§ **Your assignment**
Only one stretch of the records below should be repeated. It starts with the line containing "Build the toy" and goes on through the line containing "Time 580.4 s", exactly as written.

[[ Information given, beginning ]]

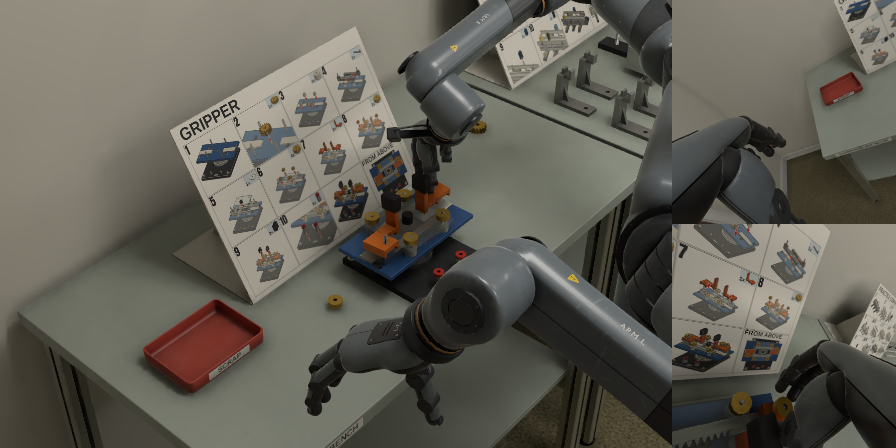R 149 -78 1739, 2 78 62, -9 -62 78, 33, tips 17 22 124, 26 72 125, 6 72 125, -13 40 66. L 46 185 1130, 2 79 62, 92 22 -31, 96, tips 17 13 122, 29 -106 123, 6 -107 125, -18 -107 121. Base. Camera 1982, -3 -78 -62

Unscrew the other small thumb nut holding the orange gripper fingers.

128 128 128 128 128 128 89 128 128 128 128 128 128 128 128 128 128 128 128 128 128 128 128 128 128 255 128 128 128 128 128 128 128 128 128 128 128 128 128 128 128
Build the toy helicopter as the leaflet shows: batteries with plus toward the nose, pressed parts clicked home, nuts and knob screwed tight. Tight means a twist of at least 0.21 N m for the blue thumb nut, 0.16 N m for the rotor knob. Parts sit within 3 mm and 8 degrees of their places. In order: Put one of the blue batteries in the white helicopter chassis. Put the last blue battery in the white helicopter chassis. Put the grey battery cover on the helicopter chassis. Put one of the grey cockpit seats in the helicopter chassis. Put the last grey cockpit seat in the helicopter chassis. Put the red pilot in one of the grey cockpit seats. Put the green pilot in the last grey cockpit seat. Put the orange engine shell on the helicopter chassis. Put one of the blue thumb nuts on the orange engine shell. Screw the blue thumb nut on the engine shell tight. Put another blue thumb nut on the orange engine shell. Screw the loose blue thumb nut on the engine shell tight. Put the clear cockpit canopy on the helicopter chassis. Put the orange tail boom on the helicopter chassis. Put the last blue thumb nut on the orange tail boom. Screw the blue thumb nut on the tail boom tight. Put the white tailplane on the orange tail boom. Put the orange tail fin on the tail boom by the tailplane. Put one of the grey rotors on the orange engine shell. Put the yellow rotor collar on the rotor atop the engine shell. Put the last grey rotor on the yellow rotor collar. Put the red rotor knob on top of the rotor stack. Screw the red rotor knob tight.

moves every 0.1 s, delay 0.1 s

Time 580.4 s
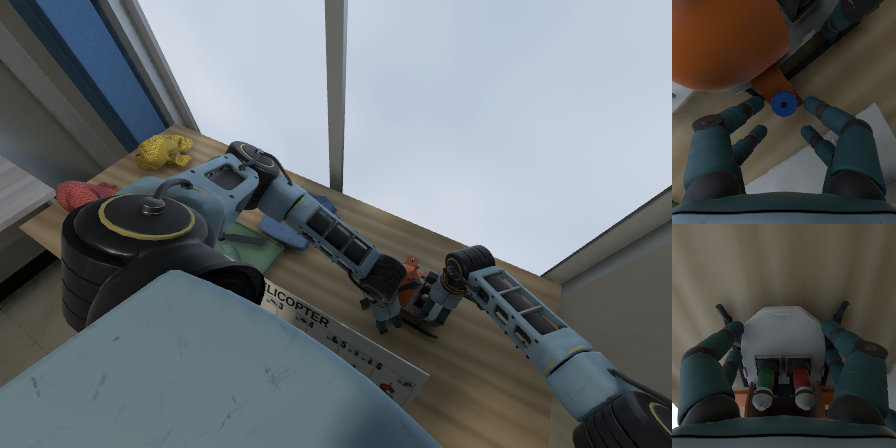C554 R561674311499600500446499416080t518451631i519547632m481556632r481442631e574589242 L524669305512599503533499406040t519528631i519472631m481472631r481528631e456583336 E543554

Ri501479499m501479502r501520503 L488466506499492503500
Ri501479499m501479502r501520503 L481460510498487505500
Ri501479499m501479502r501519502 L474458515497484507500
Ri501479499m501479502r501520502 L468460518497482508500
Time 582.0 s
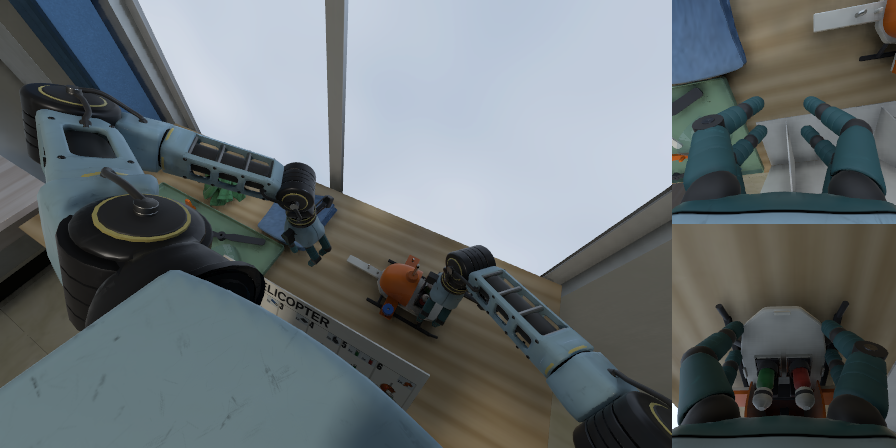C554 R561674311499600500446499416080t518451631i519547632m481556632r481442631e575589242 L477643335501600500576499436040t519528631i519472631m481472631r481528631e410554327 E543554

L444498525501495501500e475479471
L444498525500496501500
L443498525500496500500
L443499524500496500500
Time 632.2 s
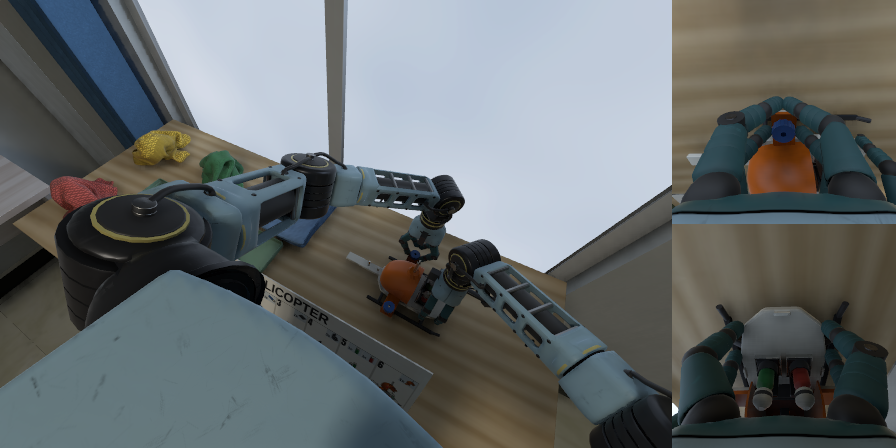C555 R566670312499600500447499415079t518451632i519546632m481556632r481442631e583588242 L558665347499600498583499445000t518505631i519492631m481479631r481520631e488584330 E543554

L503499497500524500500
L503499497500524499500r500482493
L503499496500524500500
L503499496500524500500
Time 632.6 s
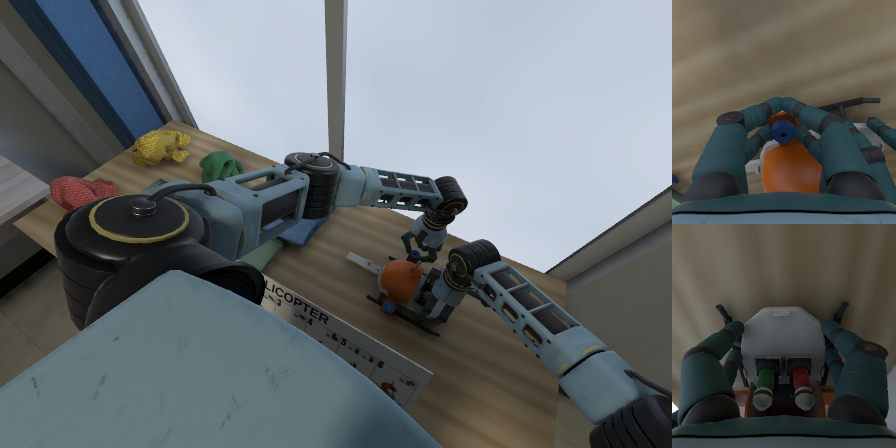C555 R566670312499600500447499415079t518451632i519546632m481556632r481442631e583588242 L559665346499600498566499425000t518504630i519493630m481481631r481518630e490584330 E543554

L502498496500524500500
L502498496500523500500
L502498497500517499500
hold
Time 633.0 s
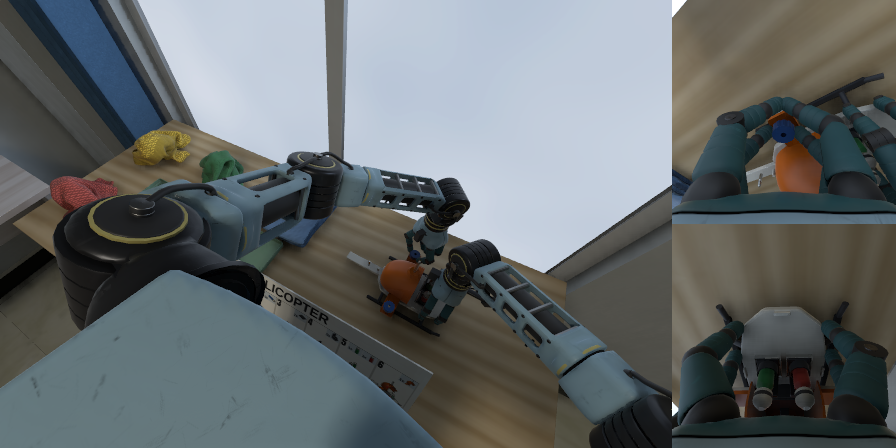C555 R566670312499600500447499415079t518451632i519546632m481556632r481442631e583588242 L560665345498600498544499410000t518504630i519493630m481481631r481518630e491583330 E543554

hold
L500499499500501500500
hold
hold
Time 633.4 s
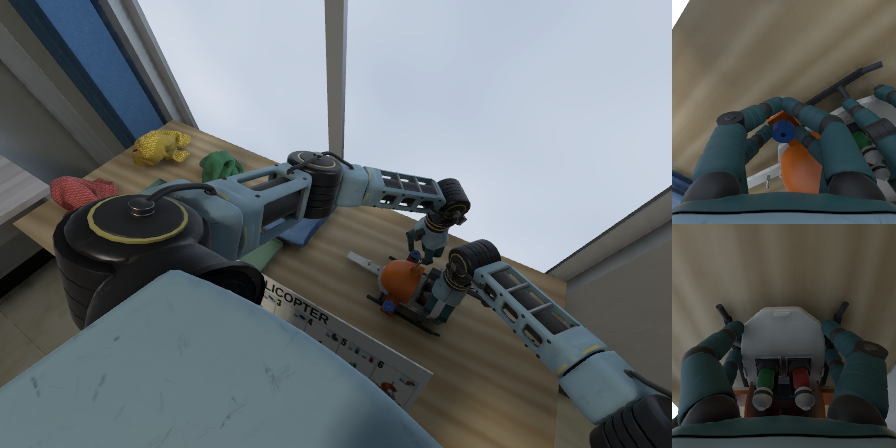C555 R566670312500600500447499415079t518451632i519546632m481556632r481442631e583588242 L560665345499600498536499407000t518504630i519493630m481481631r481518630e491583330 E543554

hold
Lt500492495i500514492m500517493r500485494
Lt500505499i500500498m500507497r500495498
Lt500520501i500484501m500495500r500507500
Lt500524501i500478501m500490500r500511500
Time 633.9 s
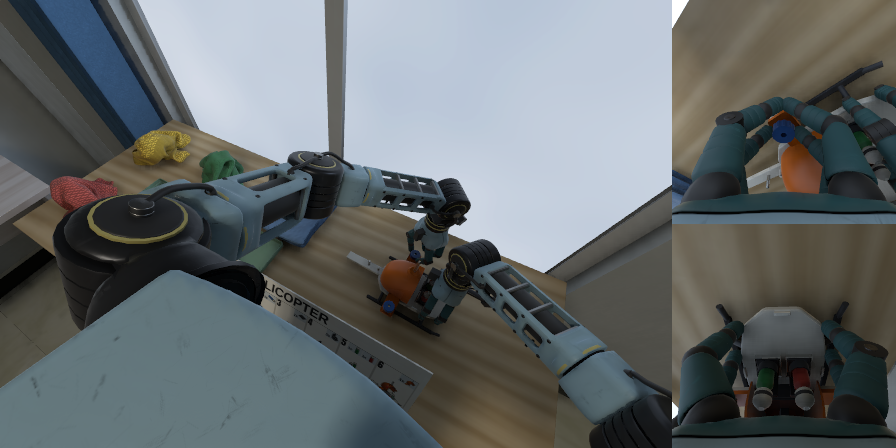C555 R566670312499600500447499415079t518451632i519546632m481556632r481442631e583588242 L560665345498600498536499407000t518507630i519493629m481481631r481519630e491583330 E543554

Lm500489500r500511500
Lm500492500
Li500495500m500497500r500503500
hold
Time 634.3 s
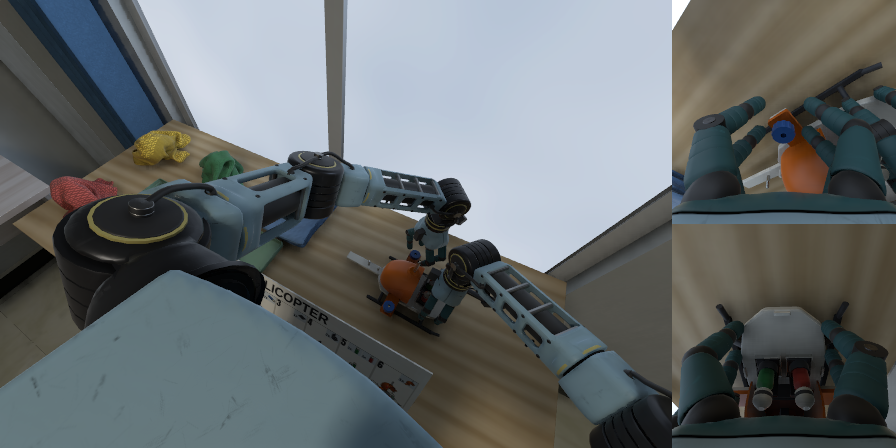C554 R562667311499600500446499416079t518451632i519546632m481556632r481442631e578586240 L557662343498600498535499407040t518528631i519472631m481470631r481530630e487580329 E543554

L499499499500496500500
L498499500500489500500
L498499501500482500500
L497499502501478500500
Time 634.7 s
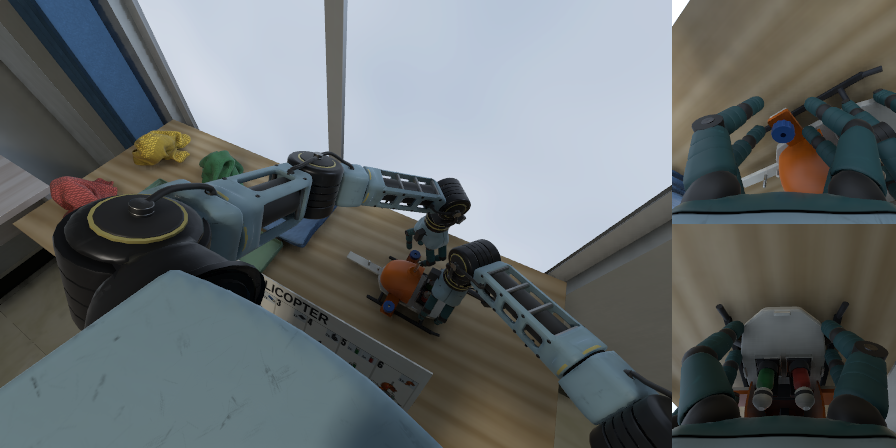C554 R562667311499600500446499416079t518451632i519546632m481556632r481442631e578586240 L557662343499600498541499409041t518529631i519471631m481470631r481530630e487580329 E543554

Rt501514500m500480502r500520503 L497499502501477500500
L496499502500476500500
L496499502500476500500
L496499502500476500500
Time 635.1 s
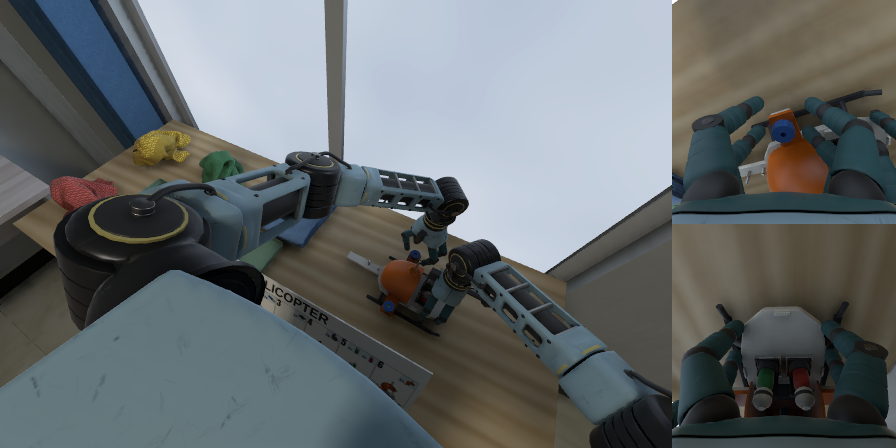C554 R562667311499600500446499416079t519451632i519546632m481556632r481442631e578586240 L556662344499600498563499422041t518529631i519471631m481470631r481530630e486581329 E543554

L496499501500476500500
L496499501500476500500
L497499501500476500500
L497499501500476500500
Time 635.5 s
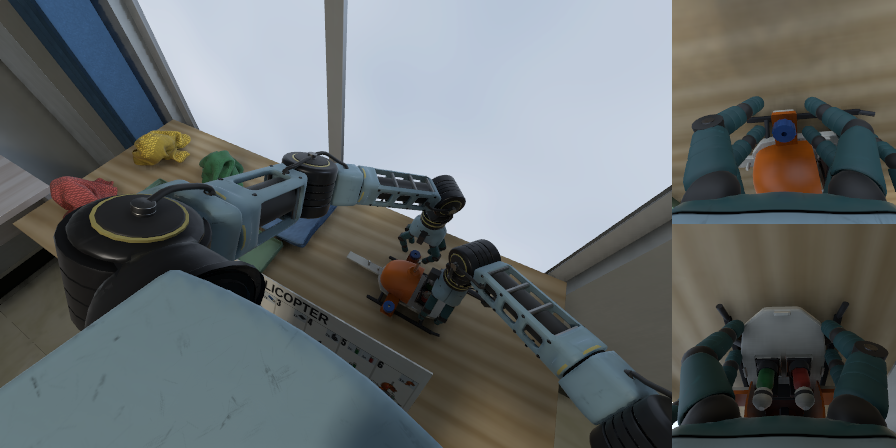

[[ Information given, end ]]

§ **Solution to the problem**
Build the toy helicopter as the leaflet shows: batteries with plus toward the nose, pressed parts clicked home, nuts and knob screwed tight. Tight means a twist of at least 0.21 N m for the blue thumb nut, 0.16 N m for the rotor knob. Parts sit within 3 mm and 8 degrees of their places. In order: Put one of the blue batteries in the white helicopter chassis. Put the last blue battery in the white helicopter chassis. Put the grey battery cover on the helicopter chassis. Put one of the grey cockpit seats in the helicopter chassis. Put the last grey cockpit seat in the helicopter chassis. Put the red pilot in one of the grey cockpit seats. Put the green pilot in the last grey cockpit seat. Put the orange engine shell on the helicopter chassis. Put one of the blue thumb nuts on the orange engine shell. Screw the blue thumb nut on the engine shell tight. Put another blue thumb nut on the orange engine shell. Screw the loose blue thumb nut on the engine shell tight. Put the clear cockpit canopy on the helicopter chassis. Put the orange tail boom on the helicopter chassis. Put the last blue thumb nut on the orange tail boom. Screw the blue thumb nut on the tail boom tight. Put the white tailplane on the orange tail boom. Put the orange tail fin on the tail boom by the tailplane. Put one of the grey rotors on the orange engine shell. Put the yellow rotor collar on the rotor atop the engine shell. Put the last grey rotor on the yellow rotor collar. Put the red rotor knob on top of the rotor stack. Screw the red rotor knob tight.

moves every 0.1 s, delay 0.1 s

Time 580.4 s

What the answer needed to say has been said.